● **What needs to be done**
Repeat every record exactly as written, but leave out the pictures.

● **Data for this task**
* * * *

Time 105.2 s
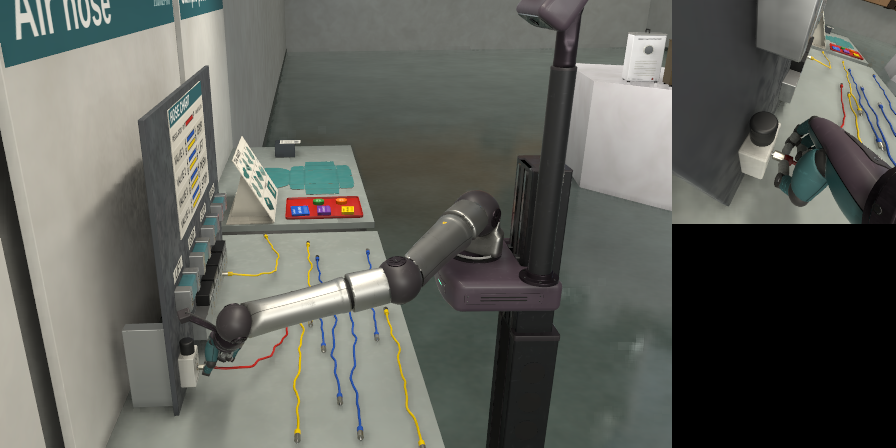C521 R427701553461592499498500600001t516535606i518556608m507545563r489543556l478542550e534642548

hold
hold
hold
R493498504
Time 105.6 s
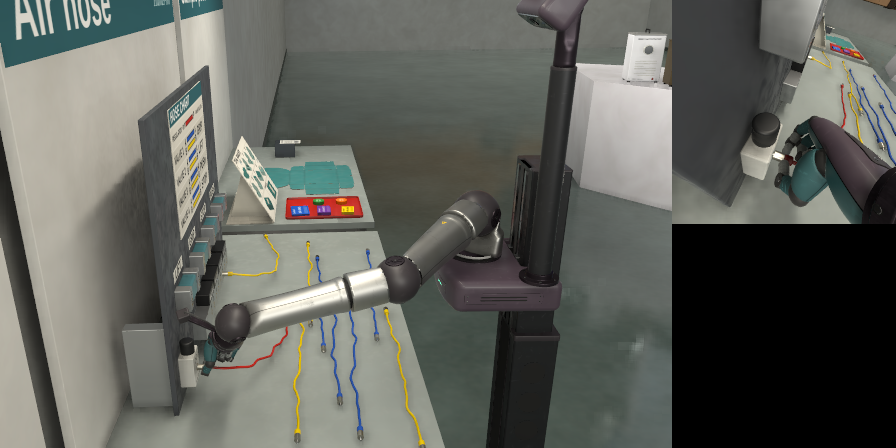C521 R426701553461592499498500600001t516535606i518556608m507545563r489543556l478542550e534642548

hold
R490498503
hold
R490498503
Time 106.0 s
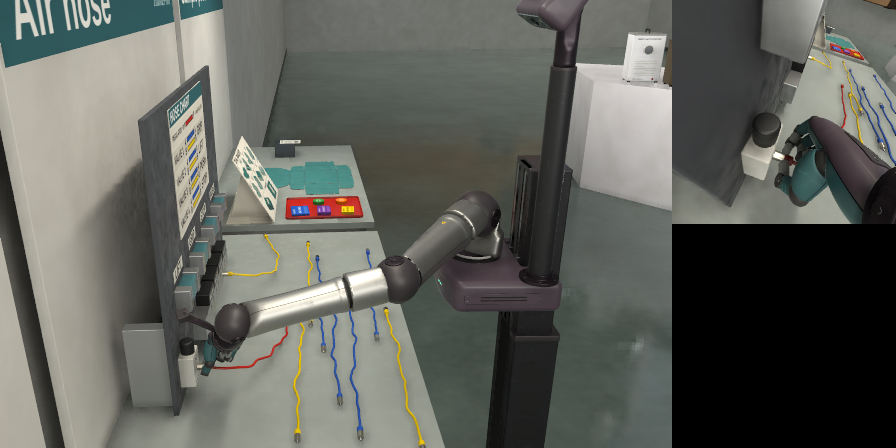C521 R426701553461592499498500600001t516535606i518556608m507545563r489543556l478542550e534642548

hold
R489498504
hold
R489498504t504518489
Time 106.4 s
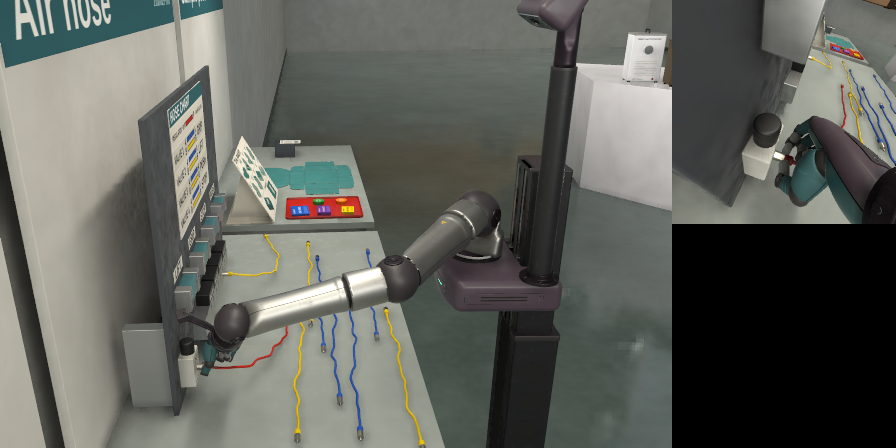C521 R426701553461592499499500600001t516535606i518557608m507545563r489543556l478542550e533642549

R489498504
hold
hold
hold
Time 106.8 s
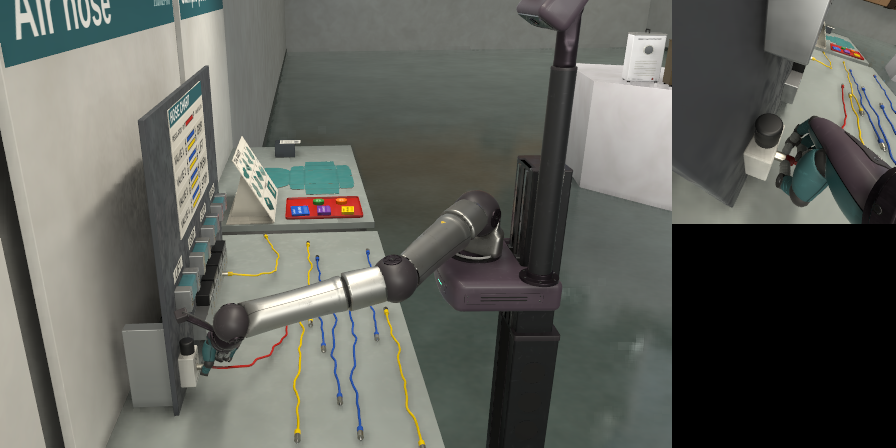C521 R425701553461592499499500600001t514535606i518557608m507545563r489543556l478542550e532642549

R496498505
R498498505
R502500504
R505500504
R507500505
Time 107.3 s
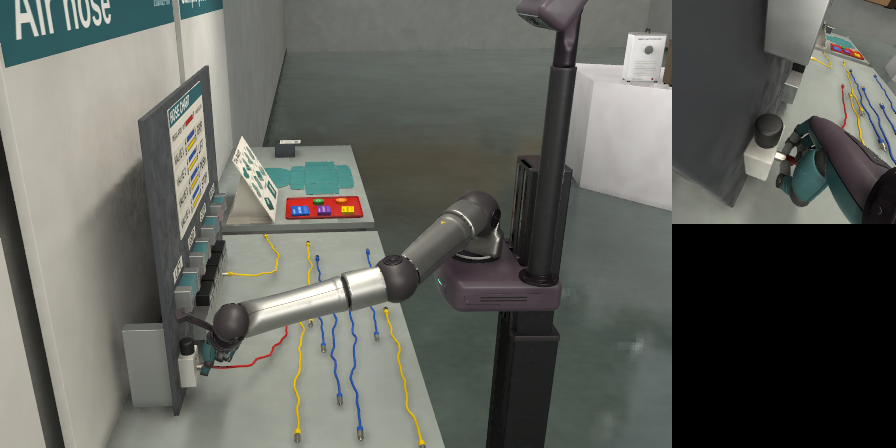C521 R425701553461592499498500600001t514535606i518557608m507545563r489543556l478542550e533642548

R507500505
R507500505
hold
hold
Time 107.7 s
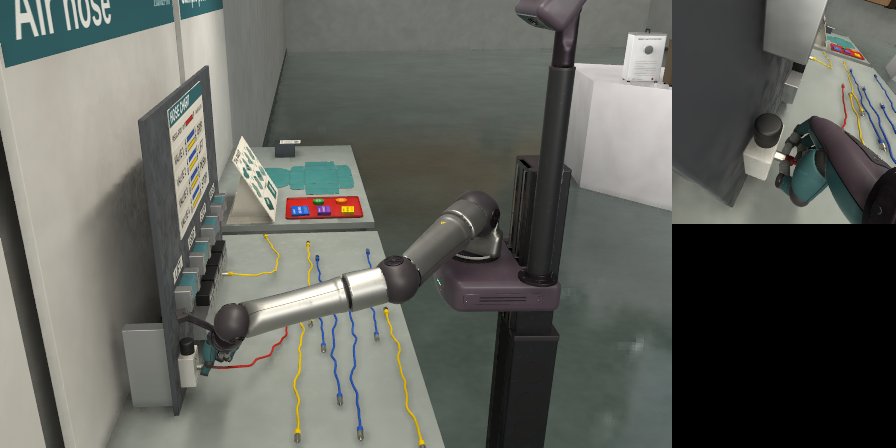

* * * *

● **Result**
Time 105.2 s
C521 R427701553461592499498500600001t516535606i518556608m507545563r489543556l478542550e534642548

hold
hold
hold
R493498504
Time 105.6 s
C521 R426701553461592499498500600001t516535606i518556608m507545563r489543556l478542550e534642548

hold
R490498503
hold
R490498503
Time 106.0 s
C521 R426701553461592499498500600001t516535606i518556608m507545563r489543556l478542550e534642548

hold
R489498504
hold
R489498504t504518489
Time 106.4 s
C521 R426701553461592499499500600001t516535606i518557608m507545563r489543556l478542550e533642549

R489498504
hold
hold
hold
Time 106.8 s
C521 R425701553461592499499500600001t514535606i518557608m507545563r489543556l478542550e532642549

R496498505
R498498505
R502500504
R505500504
R507500505
Time 107.3 s
C521 R425701553461592499498500600001t514535606i518557608m507545563r489543556l478542550e533642548

R507500505
R507500505
hold
hold
Time 107.7 s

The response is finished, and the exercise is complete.